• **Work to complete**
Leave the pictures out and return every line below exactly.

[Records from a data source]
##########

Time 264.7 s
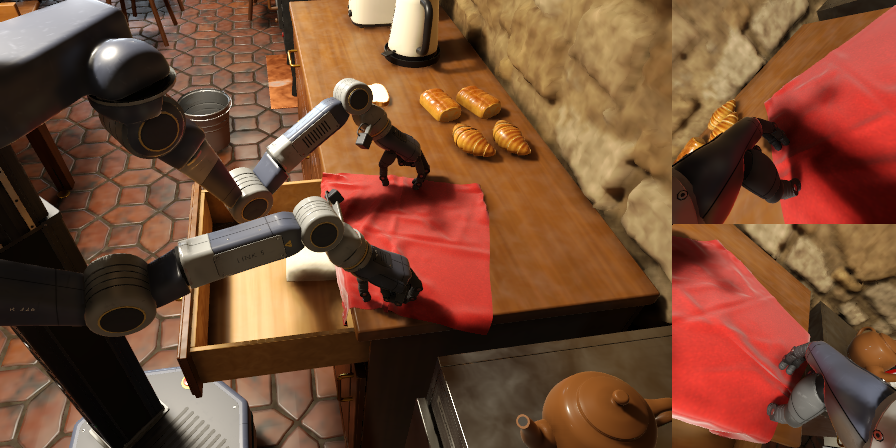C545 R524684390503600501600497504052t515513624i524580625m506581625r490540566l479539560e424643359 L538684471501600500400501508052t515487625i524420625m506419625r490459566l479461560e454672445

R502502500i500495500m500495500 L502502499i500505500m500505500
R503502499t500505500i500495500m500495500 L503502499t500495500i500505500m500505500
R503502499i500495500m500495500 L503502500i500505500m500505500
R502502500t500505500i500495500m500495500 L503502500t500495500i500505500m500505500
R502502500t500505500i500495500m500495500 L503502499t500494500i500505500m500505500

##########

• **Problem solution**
Time 264.7 s
C545 R524684390503600501600497504052t515513624i524580625m506581625r490540566l479539560e424643359 L538684471501600500400501508052t515487625i524420625m506419625r490459566l479461560e454672445

R502502500i500495500m500495500 L502502499i500505500m500505500
R503502499t500505500i500495500m500495500 L503502499t500495500i500505500m500505500
R503502499i500495500m500495500 L503502500i500505500m500505500
R502502500t500505500i500495500m500495500 L503502500t500495500i500505500m500505500
R502502500t500505500i500495500m500495500 L503502499t500494500i500505500m500505500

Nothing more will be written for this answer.